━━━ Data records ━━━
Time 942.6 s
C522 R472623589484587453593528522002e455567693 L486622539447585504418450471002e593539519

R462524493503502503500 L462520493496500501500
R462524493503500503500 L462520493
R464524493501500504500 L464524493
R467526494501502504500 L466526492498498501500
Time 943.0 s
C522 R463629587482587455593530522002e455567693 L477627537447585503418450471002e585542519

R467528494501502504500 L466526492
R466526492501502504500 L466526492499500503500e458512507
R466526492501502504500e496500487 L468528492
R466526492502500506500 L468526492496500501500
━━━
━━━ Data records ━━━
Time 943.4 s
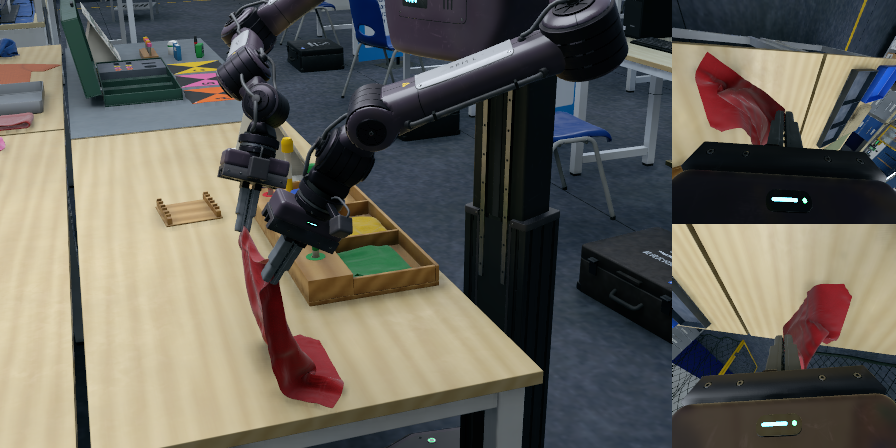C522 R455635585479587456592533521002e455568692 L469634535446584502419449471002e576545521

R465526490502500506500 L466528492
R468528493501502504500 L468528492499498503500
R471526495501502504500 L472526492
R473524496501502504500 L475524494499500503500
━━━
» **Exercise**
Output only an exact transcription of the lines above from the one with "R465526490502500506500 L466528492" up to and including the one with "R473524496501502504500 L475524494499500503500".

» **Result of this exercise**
R465526490502500506500 L466528492
R468528493501502504500 L468528492499498503500
R471526495501502504500 L472526492
R473524496501502504500 L475524494499500503500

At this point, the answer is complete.